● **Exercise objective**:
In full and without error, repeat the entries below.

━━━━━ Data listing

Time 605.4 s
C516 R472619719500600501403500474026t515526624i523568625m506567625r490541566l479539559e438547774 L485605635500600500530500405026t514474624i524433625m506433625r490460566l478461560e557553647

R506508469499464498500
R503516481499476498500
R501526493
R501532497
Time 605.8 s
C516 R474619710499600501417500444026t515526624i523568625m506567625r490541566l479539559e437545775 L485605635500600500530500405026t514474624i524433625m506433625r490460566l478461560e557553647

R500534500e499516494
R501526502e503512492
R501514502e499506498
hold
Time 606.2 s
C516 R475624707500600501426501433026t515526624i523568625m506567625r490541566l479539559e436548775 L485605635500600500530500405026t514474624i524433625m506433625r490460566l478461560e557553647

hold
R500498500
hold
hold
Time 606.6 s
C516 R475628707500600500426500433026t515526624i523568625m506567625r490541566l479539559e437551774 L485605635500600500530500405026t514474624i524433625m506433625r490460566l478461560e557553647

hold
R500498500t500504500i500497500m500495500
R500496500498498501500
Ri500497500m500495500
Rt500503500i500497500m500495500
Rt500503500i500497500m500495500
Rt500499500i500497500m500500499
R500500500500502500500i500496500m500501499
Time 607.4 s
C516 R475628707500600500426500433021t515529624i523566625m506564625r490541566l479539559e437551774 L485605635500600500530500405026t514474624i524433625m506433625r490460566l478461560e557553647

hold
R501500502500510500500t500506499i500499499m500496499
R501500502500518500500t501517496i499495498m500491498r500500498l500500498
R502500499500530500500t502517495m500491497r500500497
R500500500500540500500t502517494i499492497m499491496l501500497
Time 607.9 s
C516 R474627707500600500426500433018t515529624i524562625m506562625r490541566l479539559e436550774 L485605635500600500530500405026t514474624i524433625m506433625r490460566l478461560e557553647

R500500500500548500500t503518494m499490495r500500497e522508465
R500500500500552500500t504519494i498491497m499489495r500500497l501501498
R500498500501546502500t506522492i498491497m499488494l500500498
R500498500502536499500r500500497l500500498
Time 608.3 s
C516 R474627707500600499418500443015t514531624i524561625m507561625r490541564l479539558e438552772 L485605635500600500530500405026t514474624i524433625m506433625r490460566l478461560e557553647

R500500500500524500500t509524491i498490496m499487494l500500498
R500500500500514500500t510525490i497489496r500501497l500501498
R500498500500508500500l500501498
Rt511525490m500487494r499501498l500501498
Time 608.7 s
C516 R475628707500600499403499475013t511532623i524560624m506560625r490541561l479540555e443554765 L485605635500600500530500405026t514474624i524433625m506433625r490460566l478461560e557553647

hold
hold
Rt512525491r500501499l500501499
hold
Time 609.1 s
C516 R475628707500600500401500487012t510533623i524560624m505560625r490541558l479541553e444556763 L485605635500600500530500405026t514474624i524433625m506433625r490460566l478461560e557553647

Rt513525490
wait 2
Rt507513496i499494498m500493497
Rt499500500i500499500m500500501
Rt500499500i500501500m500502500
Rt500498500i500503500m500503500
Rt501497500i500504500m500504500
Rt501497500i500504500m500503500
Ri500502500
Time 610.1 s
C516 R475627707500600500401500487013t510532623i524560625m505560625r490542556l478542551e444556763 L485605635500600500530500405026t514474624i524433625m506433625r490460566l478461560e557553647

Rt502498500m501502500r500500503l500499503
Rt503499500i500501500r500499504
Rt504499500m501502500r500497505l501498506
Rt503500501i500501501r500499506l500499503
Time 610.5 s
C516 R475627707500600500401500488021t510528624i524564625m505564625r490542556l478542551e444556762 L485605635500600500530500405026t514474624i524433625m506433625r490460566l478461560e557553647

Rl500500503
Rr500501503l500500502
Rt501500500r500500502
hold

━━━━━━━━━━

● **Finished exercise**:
Time 605.4 s
C516 R472619719500600501403500474026t515526624i523568625m506567625r490541566l479539559e438547774 L485605635500600500530500405026t514474624i524433625m506433625r490460566l478461560e557553647

R506508469499464498500
R503516481499476498500
R501526493
R501532497
Time 605.8 s
C516 R474619710499600501417500444026t515526624i523568625m506567625r490541566l479539559e437545775 L485605635500600500530500405026t514474624i524433625m506433625r490460566l478461560e557553647

R500534500e499516494
R501526502e503512492
R501514502e499506498
hold
Time 606.2 s
C516 R475624707500600501426501433026t515526624i523568625m506567625r490541566l479539559e436548775 L485605635500600500530500405026t514474624i524433625m506433625r490460566l478461560e557553647

hold
R500498500
hold
hold
Time 606.6 s
C516 R475628707500600500426500433026t515526624i523568625m506567625r490541566l479539559e437551774 L485605635500600500530500405026t514474624i524433625m506433625r490460566l478461560e557553647

hold
R500498500t500504500i500497500m500495500
R500496500498498501500
Ri500497500m500495500
Rt500503500i500497500m500495500
Rt500503500i500497500m500495500
Rt500499500i500497500m500500499
R500500500500502500500i500496500m500501499
Time 607.4 s
C516 R475628707500600500426500433021t515529624i523566625m506564625r490541566l479539559e437551774 L485605635500600500530500405026t514474624i524433625m506433625r490460566l478461560e557553647

hold
R501500502500510500500t500506499i500499499m500496499
R501500502500518500500t501517496i499495498m500491498r500500498l500500498
R502500499500530500500t502517495m500491497r500500497
R500500500500540500500t502517494i499492497m499491496l501500497
Time 607.9 s
C516 R474627707500600500426500433018t515529624i524562625m506562625r490541566l479539559e436550774 L485605635500600500530500405026t514474624i524433625m506433625r490460566l478461560e557553647

R500500500500548500500t503518494m499490495r500500497e522508465
R500500500500552500500t504519494i498491497m499489495r500500497l501501498
R500498500501546502500t506522492i498491497m499488494l500500498
R500498500502536499500r500500497l500500498
Time 608.3 s
C516 R474627707500600499418500443015t514531624i524561625m507561625r490541564l479539558e438552772 L485605635500600500530500405026t514474624i524433625m506433625r490460566l478461560e557553647

R500500500500524500500t509524491i498490496m499487494l500500498
R500500500500514500500t510525490i497489496r500501497l500501498
R500498500500508500500l500501498
Rt511525490m500487494r499501498l500501498
Time 608.7 s
C516 R475628707500600499403499475013t511532623i524560624m506560625r490541561l479540555e443554765 L485605635500600500530500405026t514474624i524433625m506433625r490460566l478461560e557553647

hold
hold
Rt512525491r500501499l500501499
hold
Time 609.1 s
C516 R475628707500600500401500487012t510533623i524560624m505560625r490541558l479541553e444556763 L485605635500600500530500405026t514474624i524433625m506433625r490460566l478461560e557553647

Rt513525490
wait 2
Rt507513496i499494498m500493497
Rt499500500i500499500m500500501
Rt500499500i500501500m500502500
Rt500498500i500503500m500503500
Rt501497500i500504500m500504500
Rt501497500i500504500m500503500
Ri500502500
Time 610.1 s
C516 R475627707500600500401500487013t510532623i524560625m505560625r490542556l478542551e444556763 L485605635500600500530500405026t514474624i524433625m506433625r490460566l478461560e557553647

Rt502498500m501502500r500500503l500499503
Rt503499500i500501500r500499504
Rt504499500m501502500r500497505l501498506
Rt503500501i500501501r500499506l500499503
Time 610.5 s
C516 R475627707500600500401500488021t510528624i524564625m505564625r490542556l478542551e444556762 L485605635500600500530500405026t514474624i524433625m506433625r490460566l478461560e557553647

Rl500500503
Rr500501503l500500502
Rt501500500r500500502
hold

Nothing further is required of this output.